明治44年12月10日沖縄公論者発行の伊波普猷著『古琉球』はブログ主が確認する限りですが琉球民族の存在を前提にして記された初めての歴史書です。それまでの史書はほとんどすべて”王家の歴史”であって、伊波先生の『古琉球』をもって初めて”琉球民族”と”民族の興亡”の概念が沖縄社会にもたらされます。

『古琉球』は当時の若者世代にきわめて大きな影響を与えたらしく、そのなかの1人に仲宗根源和(1895~1978)がいます。彼は沖縄の自立を模索した政治家または知識人ですが、彼もまた琉球民族の実在を前提に論理構成しています。そして現在では独立論に限らずほとんどの識者が伊波先生が提唱した琉球民族の定義を(無意識に)信じているのではないでしょうか。

琉球民族の実在が否定されたら独立論は成り立たなくなる

繰り返しますが民族とはあくまで学問上の仮説であって実在したか否かは別問題です。たとえばニュートン力学における3原則(慣性の法則、ニュートンの運動方程式、作用・反作用の法則)は極めて汎用性が高い定義ですが、彼はその前提で①真空であること、②摩擦のない平面、③質点(重心に全質量が集中し大きさを持たない点)という現実ではありえない空間を想定しています。

その汎用性の高さからニュートン力学は普遍性を持つと信じられ、後に電磁地学が発達するまでは絶対的な存在でした。現実にはありえない空間から物理現象を簡単に説明できる法則を導き出したアイザック・ニュートンはまさに天才ですが、彼の仮説が普遍性を持つか否かは別問題です。実際に19世紀以降は古典力学では説明できない現象が見つかり新たに量子力学が誕生します。

民族の定義もニュートン力学と同様であくまで単なる仮説であり必ずしも普遍性を持つとは限りません。にも関わらず現代では琉球民族の存在を疑うことなく、その定義に合致しそうな歴史的事実を張り付けて論理を構成するケースが見受けられます。もちろん独立論もその一派になりますが、仮に琉球民族の実在を否定されると独立論は成り立たないことになります。そしてこの点に気付いていないことが独立論最大の弱点なのです。

王国の存在イコール民族実在の証明にはならない

かつて我が沖縄では権力者たちが沖縄本島や先島地方を支配した歴史的事実があります。慶長の役(1609年)までは日本や中国に対して独立した権力が実在したと見做しても構わないのですが、だからといって琉球民族が存在した証拠にはなりません。理由は当時の権力者と民間との間に民族意識の共有があったか否かを証明することができないからです。

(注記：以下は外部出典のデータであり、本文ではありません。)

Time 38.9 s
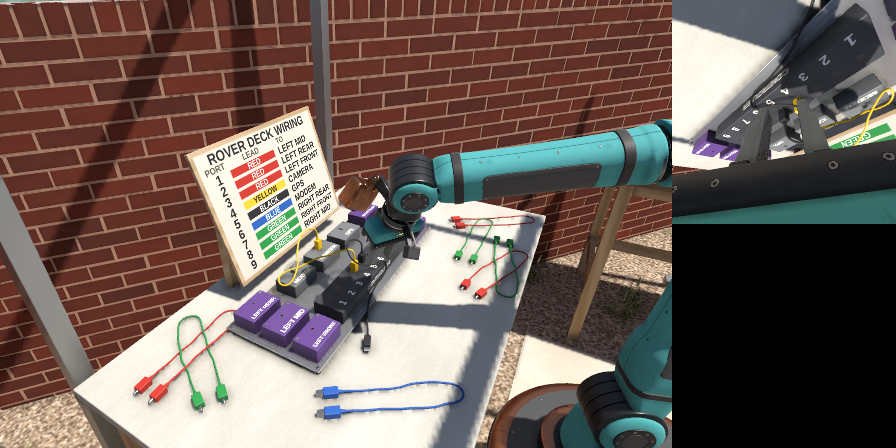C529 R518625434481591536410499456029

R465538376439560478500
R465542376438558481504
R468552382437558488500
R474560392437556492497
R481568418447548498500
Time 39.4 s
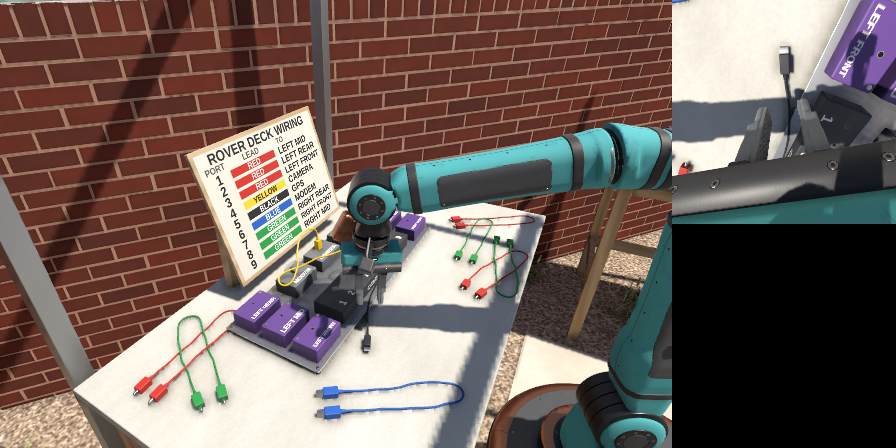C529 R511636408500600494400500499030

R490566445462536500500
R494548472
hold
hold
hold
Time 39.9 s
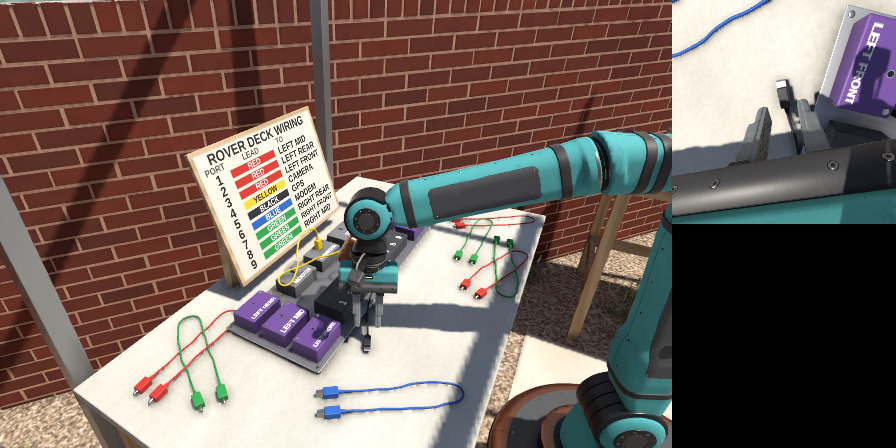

民族の定義で一番大切なのは”概念の共有”です。具体的には社会階層の垣根を越えた民族の概念があったか否かですが、沖縄において階層を超えて概念が共有されたのはアメリカ世時代における復帰運動が最初と言っても過言ではありません。その時は「われわれうちなーんちゅは日本人である」という概念が沖縄全土の隅々までいきわたり復帰運動を盛り上げる原動力となりました。

果たして慶長の役(1609年)以前に社会階層すべてを網羅する民族意識の共有概念があったかどうか、あるいは慶長役後の琉球王国や大日本帝国時代の沖縄県にはそのような発想があったのか、ブログ主は寡聞にして存じませんが琉球民族の実在を前提に論理構成している識者はそのことを証明する義務があります。その手順を踏まずに従来通り民族の存在を前提に独立論を展開しても賢明な沖縄社会の住民たちには金輪際支持を得ることはないとブログ主は確信しているのです。